Harold continued snoring while Chauncy, the poodle, sprang to his feet.

Yip! Yip! Yip!” He danced in circles on the kitchen tiles. Mrs. Pemberton grabbed his leash from the broom closet. She attached it to his collar and the two headed for the door.

Outside, she paused on the neat front lawn. The period before dusk was her favorite time of day. Everything slowed down; life’s urgencies didn’t seem so pressing. Even the air felt softer. She gave the leash a tug and started down the sidewalk.

The twilight walks were a springtime ritual. Often she paused to admire a neighbor’s tulip bed or flowering dogwood along the way. The greetings that passed between her and the neighbors were brief but pleasant. Years ago she’d known everyone on the block. As secretary of the local garden club, she’d gotten neighbors to participate in events such as the window box and holiday wreath decorating contest. Back then, families lived in their homes for decades. Mrs. Pemberton had witnessed the generations growing up. Now it seemed as if a house was merely a way station. The ink was barely dry on the deed before the residents were eager to move on. 

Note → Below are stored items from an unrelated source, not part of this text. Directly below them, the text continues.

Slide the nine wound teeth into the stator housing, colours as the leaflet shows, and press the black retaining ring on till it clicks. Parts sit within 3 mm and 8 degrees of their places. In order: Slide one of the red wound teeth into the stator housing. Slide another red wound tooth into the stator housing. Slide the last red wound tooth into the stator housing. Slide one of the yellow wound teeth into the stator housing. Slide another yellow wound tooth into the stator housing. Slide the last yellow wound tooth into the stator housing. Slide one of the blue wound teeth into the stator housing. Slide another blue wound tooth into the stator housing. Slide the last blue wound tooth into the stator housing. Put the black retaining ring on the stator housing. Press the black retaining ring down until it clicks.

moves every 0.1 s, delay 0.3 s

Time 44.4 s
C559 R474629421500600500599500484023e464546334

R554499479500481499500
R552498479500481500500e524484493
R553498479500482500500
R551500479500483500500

Soon she approached a row of newer homes. The developer had bought the land with its three existing houses, now victims of the bulldozer. The new residences contained every gewgaw known to contractors: turrets, Palladium windows, multi-decks, and four-car garages. Mrs. Pemberton stopped outside one of the model homes and peered through the elongated front window. Inside, she spotted a TV screen so big it could serve as a movie drive in.

As she stood transfixed by the massive screen, Chauncey scampered across the manicured lawn. Before she could reel him in, the dog lifted his leg on what looked like a putting green. “Naughty boy!” she whispered, averting her eyes from the house. She tugged the leash and scurried away.

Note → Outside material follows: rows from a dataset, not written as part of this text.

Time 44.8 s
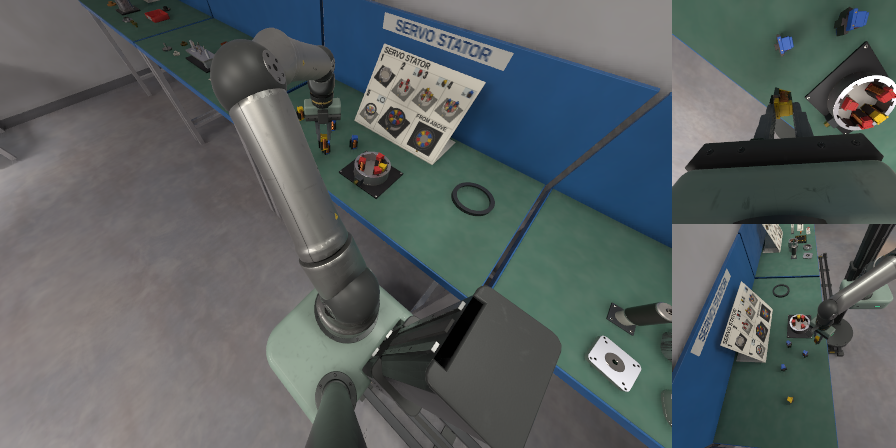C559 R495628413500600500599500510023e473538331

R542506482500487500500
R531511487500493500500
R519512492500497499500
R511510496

Before long, Mrs. Pemberton found herself in the neighborhood’s older section. She slowed her pace, careful of her footing on the uneven sidewalk. The overgrown roots of the old maple trees had caused the concrete to buckle, making navigation treacherous. Years ago, the city had announced plans to replace the sidewalk. Unfortunately, that had involved cutting down the trees.

Mrs. Pemberton, an opponent of this reckless action, had found an ally in Loretta Fairbank, a wealthy widow from the neighborhood’s older section. The two had attended hearings at city hall where the town engineer peevishly explained how the city could not pour new sidewalks without removing the maples. Spunky Mrs. Pemberton had threatened to chain herself to a tree if this went forth. While her threats had not endeared her to city hall, they had impressed Mrs. Fairbank. The two had remained friends.

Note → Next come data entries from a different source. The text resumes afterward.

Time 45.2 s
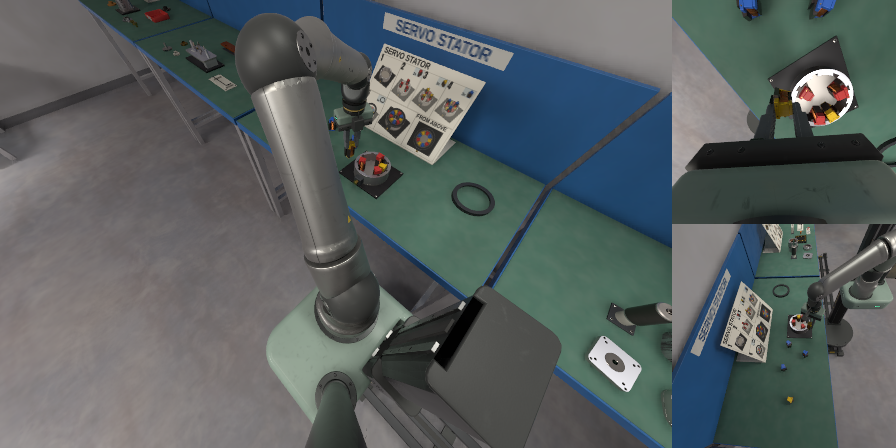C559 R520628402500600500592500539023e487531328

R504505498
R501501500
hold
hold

Now Mrs. Pemberton spotted a police cruiser pulling up before the Fairbank house; she quickened her step.

A thin, middle-age woman stood on the sidewalk hugging herself in the chill April twilight. She waved frantically at the cruiser.

“Are you the neighbor who reported the robbery?” Sheriff Don Dunbar asked from the police car. From the corner of his eye he spotted Mrs. Pemberton approaching. He winced. Martha Pemberton considered herself an amateur sleuth. She often called the station to offer opinions on various cases. Although the sheriff humored her, he would never admit her tips had proved valuable in solving several difficult cases.

“I called, Sheriff,” the woman said. “I’m Ms. Bixby and I live there.” She indicated a white Cape-style house next door. “It’s about Mrs. Fairbank,” she said. “That’s her house, over there.” She pointed to a handsome stucco building with a faded red tiled roof. The house was partially visible through a long row of evergreens separating it from its neighbor. “She’s elderly, you see, and I have no idea where she is.”

Before he could respond, Mrs. Pemberton’s fluty voice rang out in the still air. “Yoo-hoo, Sheriff Dunbar. What seems to be the problem?”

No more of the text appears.